The neurologist will ask questions like:
- How long ago did you first experience symptoms?
- Are there any associated symptoms?
- Are these symptoms constant, or do they come and go?
- Where do you experience the symptoms?
- What makes the symptoms better?
- What makes your symptoms worse?
They will base their diagnosis on your medical history, signs, symptoms, and a neurological and physical exam. The neuro exam will cover mental status, balance, motor function, and a sensory exam. This will cover items like:
- Pushing and pulling against the provider’s hands with arms and legs
- Moving from seated position to standing and walking
- Standing with closed eyes and being pushed to one side or the other.
- Passive and active range of motion (ROM)
- Discussing person, place, and time (who you are, where you are, and when it is)
- Observation for speech and clarity
- Assessing sensation with dull needles, tuning forks, alcohol swab, and cotton bulls
Other tests may be ordered, such as blood work or imaging like an MRI. However, instead of diagnosing Parkinson’s, these tests rule out other conditions that may be causing these symptoms. In rare cases, you may receive a dopamine transporter scan (DaTscan) to support the suspicion of Parkinson’s.
There are many medical and surgical options for treatments for Parkinson’s, but no cure. Some medications will manage problems with walking, tremors, and movement by increasing dopamine. Dopamine cannot directly enter your brain. People with Parkinson’s disease have medication options that include:
- Carbidopa-levodopa is the most effective Parkinson’s disease medication. In fact, it is usually so effective that it is used as a diagnostic tool. If the symptoms improve significantly with the administration of this medication, it will confirm the diagnosis.
- Levodopa is a natural chemical that your body converts to dopamine once it passes into your brain. Carbidopa protects the levodopa from converting to dopamine before it passes into your brain and lessens side effects.
- It can be taken orally, inhaled, or as a continuous gel through a feeding tube.
- Dopamine agonists are not as effective as levodopa but last longer.
- MAO B inhibitors prevent the breakdown of dopamine in the brain.
- Catechol O-methyltransferase (COMT) inhibitors slightly prolong the effect of levodopa by blocking dopamine breakdown.
- Anticholinergics were used for many years to control the tremor associated with Parkinson’s disease. However, the risks often outweigh the benefits with side effects like memory impairment, confusion, impaired urination, or constipation.
- Amantadine alone provides short-term relief of mild, early-stage Parkinson’s symptoms. It can also be given during more advanced stages to control involuntary movements caused by carbidopa-levodopa.

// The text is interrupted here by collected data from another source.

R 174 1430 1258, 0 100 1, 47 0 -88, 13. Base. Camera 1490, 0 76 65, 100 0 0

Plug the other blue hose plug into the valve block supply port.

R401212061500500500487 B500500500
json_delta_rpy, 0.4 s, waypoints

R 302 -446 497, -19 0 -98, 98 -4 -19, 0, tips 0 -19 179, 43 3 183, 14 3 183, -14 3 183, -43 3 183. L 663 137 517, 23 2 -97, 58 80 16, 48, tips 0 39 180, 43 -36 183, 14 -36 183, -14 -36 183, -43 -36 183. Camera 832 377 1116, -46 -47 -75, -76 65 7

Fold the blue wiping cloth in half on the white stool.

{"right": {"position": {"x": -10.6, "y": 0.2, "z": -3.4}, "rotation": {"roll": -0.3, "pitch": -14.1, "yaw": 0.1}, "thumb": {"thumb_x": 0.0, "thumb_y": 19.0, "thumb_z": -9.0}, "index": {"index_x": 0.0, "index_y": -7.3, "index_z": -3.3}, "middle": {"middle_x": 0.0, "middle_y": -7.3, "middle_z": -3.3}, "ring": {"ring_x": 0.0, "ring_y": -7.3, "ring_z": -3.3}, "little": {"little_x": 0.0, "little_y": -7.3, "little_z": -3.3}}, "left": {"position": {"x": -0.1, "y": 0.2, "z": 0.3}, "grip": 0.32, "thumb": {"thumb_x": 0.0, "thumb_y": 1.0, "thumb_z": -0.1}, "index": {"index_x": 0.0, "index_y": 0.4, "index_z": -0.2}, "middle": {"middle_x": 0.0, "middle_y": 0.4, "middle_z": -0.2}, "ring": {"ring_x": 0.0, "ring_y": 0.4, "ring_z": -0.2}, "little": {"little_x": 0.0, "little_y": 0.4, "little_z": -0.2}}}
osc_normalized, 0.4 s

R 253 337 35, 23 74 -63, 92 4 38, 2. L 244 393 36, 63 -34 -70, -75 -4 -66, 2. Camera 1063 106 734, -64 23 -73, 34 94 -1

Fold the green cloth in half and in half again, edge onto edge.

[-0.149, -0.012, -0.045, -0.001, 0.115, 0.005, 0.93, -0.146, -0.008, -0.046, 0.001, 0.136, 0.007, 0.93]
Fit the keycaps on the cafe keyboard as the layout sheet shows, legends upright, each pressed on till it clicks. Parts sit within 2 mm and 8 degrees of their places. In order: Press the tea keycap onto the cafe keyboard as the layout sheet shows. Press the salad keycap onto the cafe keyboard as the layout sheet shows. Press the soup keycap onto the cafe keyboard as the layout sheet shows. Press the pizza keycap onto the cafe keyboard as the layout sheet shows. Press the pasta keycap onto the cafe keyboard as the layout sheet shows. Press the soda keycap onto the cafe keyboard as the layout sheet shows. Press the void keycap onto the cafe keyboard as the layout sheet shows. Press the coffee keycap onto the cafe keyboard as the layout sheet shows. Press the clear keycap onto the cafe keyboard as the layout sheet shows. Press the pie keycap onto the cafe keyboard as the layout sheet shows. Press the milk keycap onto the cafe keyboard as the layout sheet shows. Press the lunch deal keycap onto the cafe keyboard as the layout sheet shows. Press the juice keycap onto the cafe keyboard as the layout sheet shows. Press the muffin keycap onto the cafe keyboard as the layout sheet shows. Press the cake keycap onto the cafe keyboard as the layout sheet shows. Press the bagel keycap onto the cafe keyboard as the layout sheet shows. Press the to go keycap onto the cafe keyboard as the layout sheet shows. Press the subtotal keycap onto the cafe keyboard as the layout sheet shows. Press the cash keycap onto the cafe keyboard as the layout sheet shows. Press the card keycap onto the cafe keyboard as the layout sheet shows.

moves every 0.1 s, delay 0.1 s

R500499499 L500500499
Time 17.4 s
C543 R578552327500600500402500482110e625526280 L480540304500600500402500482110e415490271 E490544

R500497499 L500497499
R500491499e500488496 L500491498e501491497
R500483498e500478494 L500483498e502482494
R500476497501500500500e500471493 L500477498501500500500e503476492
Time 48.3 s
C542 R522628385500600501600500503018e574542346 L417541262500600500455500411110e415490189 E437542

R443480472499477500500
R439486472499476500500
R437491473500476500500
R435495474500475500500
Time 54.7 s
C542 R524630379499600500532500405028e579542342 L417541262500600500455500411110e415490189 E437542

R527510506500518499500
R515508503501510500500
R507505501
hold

There is also a surgical procedure called deep brain stimulation, in which the surgeon implants electrodes into your brain that connect to a generator in your chest. The generator near your collarbone sends impulses to your brain to reduce symptoms. There are risks like infection, stroke, or bleeding.
Deep brain stimulation (DBS) is best for those with advanced Parkinson’s disease who have unstable responses to their drug regimen. However, it will not cure Parkinson’s, nor stop it from advancing.

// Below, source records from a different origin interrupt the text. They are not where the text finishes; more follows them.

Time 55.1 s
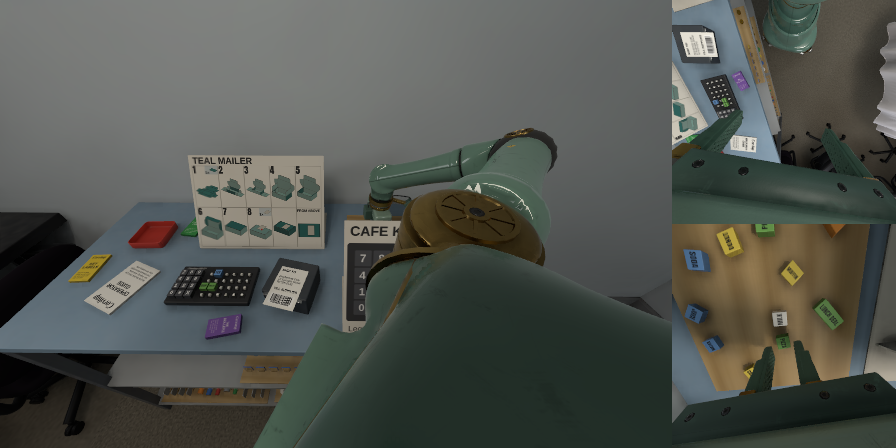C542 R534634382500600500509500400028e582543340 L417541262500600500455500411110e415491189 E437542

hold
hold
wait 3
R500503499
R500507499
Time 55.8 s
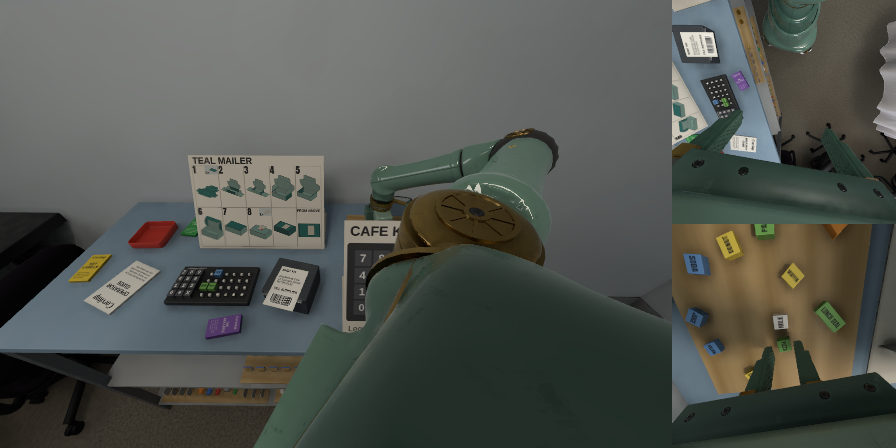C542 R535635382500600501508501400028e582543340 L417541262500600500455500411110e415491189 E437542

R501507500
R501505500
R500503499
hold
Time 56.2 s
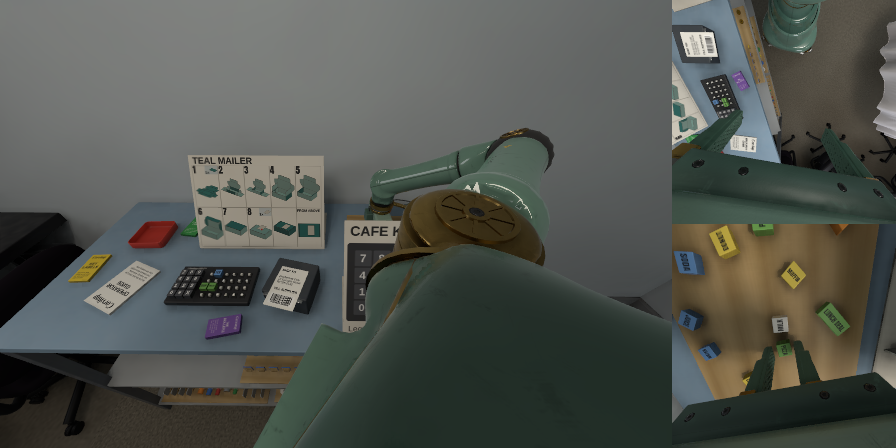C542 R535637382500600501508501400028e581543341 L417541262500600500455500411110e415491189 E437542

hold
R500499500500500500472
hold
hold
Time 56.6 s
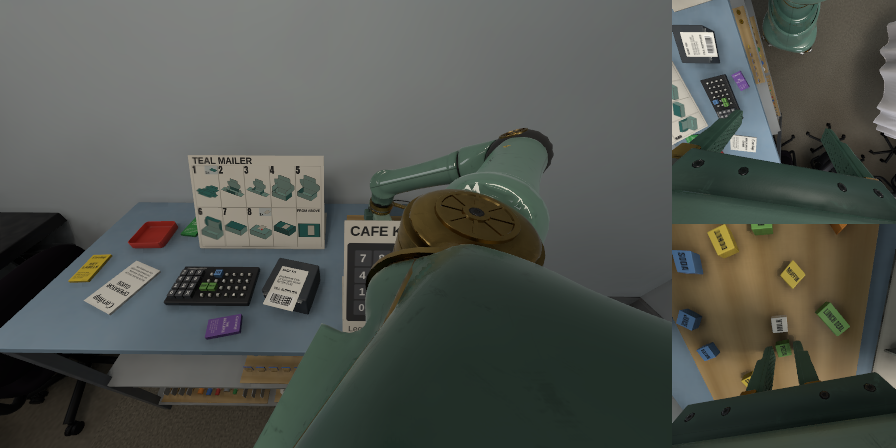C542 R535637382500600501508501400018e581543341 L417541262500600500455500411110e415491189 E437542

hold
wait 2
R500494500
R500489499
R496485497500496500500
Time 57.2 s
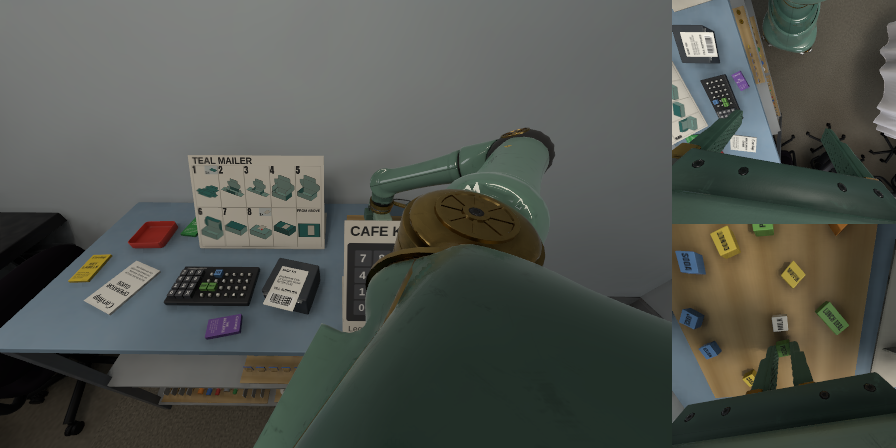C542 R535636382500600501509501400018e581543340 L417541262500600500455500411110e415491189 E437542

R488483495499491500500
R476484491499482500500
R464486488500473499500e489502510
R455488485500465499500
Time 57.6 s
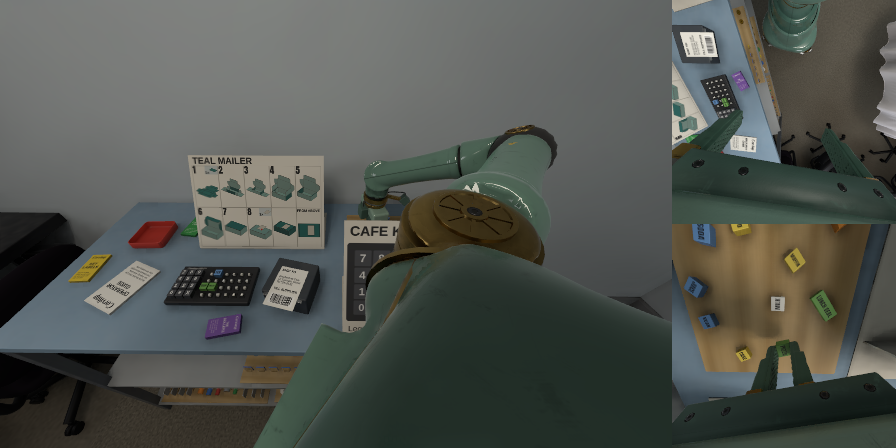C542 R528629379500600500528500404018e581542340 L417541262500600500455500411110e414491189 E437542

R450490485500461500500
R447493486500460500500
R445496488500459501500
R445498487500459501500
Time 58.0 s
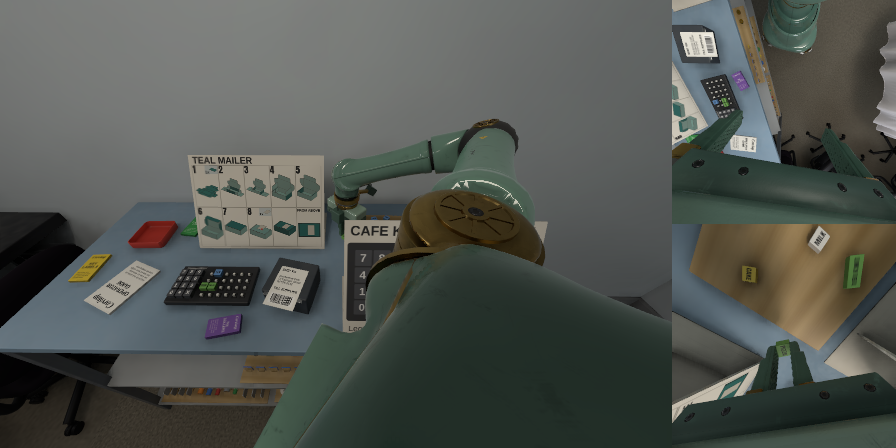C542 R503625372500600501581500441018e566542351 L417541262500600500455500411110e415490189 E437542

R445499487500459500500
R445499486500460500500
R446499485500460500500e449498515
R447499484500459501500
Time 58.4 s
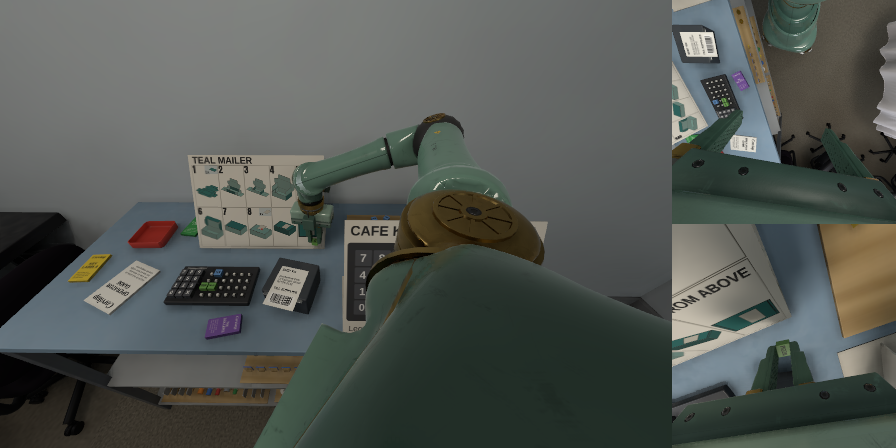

While the cornerstone of Parkinson’s disease is worsening symptoms, there are ways to reduce them as the disease advances. The most crucial part of the treatment plan is a supportive network, coping tools, and safety measures. Coping tools include meditation, tai chi, yoga, or seeing a trusted therapist.
If balance is becoming a problem, it is crucial to prepare the bathroom with grab bars and remove rugs. An occupational therapist can help with other strategies to promote safety.
Unfortunately, treatment cannot cure Parkinson’s disease, but you can manage the symptoms. If you suspect that you or a loved one is symptomatic with Parkinson’s disease, contact your healthcare provider or neurologist to start the conversation.